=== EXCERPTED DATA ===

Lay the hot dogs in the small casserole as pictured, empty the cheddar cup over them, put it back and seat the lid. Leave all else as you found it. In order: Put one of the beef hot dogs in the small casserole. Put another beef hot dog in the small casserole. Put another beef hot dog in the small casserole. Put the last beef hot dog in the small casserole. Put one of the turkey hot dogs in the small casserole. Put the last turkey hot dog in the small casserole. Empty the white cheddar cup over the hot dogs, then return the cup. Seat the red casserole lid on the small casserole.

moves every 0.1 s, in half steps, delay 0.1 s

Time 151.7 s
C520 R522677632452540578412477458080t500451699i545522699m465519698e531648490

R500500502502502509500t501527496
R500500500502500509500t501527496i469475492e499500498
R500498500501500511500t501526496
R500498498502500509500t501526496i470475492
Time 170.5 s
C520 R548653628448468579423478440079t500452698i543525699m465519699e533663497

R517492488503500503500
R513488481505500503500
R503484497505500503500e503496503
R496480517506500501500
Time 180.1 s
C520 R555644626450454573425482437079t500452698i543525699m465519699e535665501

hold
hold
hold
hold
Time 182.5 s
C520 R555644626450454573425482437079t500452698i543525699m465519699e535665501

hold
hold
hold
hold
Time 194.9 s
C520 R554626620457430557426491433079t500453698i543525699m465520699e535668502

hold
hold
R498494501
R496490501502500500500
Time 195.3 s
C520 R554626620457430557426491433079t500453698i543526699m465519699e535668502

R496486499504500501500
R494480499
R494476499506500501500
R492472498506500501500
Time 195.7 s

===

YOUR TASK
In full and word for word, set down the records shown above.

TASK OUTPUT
Lay the hot dogs in the small casserole as pictured, empty the cheddar cup over them, put it back and seat the lid. Leave all else as you found it. In order: Put one of the beef hot dogs in the small casserole. Put another beef hot dog in the small casserole. Put another beef hot dog in the small casserole. Put the last beef hot dog in the small casserole. Put one of the turkey hot dogs in the small casserole. Put the last turkey hot dog in the small casserole. Empty the white cheddar cup over the hot dogs, then return the cup. Seat the red casserole lid on the small casserole.

moves every 0.1 s, in half steps, delay 0.1 s

Time 151.7 s
C520 R522677632452540578412477458080t500451699i545522699m465519698e531648490

R500500502502502509500t501527496
R500500500502500509500t501527496i469475492e499500498
R500498500501500511500t501526496
R500498498502500509500t501526496i470475492
Time 170.5 s
C520 R548653628448468579423478440079t500452698i543525699m465519699e533663497

R517492488503500503500
R513488481505500503500
R503484497505500503500e503496503
R496480517506500501500
Time 180.1 s
C520 R555644626450454573425482437079t500452698i543525699m465519699e535665501

hold
hold
hold
hold
Time 182.5 s
C520 R555644626450454573425482437079t500452698i543525699m465519699e535665501

hold
hold
hold
hold
Time 194.9 s
C520 R554626620457430557426491433079t500453698i543525699m465520699e535668502

hold
hold
R498494501
R496490501502500500500
Time 195.3 s
C520 R554626620457430557426491433079t500453698i543526699m465519699e535668502

R496486499504500501500
R494480499
R494476499506500501500
R492472498506500501500
Time 195.7 s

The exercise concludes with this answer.